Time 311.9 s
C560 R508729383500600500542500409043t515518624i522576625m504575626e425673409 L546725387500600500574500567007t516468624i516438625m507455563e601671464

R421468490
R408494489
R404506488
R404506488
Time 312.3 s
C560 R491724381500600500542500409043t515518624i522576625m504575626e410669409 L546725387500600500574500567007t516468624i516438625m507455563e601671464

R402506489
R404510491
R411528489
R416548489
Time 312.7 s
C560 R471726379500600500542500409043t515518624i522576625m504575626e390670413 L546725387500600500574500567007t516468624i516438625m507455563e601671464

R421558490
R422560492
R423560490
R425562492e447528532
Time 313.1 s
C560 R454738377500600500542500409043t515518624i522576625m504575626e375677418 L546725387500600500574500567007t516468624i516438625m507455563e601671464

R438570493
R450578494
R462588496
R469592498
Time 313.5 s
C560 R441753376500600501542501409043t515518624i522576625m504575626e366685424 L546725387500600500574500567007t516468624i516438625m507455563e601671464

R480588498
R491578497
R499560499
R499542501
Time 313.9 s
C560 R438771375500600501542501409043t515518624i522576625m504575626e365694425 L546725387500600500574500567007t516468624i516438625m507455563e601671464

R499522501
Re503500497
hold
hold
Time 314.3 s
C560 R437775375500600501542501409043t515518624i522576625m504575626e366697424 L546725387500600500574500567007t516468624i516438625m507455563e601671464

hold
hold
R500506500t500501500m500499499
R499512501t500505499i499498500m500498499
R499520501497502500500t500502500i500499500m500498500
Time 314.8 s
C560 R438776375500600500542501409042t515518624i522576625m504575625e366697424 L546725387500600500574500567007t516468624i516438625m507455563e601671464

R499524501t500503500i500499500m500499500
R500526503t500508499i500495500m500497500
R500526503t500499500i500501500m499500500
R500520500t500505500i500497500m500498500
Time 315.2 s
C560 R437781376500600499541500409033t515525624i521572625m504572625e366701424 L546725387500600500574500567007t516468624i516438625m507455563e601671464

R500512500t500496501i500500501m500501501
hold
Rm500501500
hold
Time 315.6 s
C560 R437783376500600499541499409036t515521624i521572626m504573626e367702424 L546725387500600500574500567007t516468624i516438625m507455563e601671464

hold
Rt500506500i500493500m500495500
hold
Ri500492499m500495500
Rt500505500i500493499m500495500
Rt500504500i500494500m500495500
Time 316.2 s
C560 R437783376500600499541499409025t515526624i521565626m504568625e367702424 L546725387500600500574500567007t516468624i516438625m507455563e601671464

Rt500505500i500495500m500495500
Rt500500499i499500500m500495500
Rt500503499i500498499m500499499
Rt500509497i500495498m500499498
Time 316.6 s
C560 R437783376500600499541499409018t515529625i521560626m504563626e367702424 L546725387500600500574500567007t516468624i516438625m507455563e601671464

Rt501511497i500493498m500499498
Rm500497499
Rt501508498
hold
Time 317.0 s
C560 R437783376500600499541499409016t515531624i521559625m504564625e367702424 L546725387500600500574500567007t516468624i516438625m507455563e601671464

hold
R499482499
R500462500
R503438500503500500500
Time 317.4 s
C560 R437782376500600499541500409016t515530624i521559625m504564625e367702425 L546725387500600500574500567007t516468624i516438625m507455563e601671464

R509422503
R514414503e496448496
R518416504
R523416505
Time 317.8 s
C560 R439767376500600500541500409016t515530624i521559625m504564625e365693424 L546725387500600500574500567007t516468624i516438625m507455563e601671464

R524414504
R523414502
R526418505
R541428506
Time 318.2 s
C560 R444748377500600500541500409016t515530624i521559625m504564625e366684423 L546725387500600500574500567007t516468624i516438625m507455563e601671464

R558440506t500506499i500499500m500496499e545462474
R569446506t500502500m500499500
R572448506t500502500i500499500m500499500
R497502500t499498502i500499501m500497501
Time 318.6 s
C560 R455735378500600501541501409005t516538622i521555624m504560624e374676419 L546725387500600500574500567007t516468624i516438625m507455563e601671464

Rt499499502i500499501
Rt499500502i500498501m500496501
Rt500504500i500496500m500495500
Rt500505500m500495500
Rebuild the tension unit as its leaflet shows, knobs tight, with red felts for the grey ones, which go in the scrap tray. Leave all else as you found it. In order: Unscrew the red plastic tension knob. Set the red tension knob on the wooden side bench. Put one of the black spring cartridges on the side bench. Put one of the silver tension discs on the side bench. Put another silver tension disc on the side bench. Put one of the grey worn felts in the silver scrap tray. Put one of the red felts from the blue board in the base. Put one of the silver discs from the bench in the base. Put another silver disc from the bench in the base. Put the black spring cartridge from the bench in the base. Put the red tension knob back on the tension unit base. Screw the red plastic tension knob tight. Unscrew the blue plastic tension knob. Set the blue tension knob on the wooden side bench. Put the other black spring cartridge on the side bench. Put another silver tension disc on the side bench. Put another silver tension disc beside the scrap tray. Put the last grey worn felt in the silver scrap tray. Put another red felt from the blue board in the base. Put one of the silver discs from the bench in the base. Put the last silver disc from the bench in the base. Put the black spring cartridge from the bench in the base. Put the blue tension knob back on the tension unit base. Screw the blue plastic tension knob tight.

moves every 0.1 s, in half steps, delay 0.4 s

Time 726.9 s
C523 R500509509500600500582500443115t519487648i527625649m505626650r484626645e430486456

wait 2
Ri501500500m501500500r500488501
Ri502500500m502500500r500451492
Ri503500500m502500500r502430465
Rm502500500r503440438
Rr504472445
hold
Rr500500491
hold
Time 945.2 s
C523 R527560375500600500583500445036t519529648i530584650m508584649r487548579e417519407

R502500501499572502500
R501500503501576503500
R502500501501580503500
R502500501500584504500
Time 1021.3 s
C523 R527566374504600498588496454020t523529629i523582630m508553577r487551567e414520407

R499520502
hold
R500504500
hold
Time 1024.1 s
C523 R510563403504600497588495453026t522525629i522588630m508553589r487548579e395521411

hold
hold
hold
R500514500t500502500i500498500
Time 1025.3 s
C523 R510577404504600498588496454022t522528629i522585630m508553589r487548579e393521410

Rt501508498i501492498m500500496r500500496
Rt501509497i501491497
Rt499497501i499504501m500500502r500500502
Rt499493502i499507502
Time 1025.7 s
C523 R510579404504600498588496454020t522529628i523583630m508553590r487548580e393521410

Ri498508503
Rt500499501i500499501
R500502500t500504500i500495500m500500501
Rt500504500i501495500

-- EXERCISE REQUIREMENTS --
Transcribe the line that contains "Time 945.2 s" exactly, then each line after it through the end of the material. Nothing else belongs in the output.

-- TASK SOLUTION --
Time 945.2 s
C523 R527560375500600500583500445036t519529648i530584650m508584649r487548579e417519407

R502500501499572502500
R501500503501576503500
R502500501501580503500
R502500501500584504500
Time 1021.3 s
C523 R527566374504600498588496454020t523529629i523582630m508553577r487551567e414520407

R499520502
hold
R500504500
hold
Time 1024.1 s
C523 R510563403504600497588495453026t522525629i522588630m508553589r487548579e395521411

hold
hold
hold
R500514500t500502500i500498500
Time 1025.3 s
C523 R510577404504600498588496454022t522528629i522585630m508553589r487548579e393521410

Rt501508498i501492498m500500496r500500496
Rt501509497i501491497
Rt499497501i499504501m500500502r500500502
Rt499493502i499507502
Time 1025.7 s
C523 R510579404504600498588496454020t522529628i523583630m508553590r487548580e393521410

Ri498508503
Rt500499501i500499501
R500502500t500504500i500495500m500500501
Rt500504500i501495500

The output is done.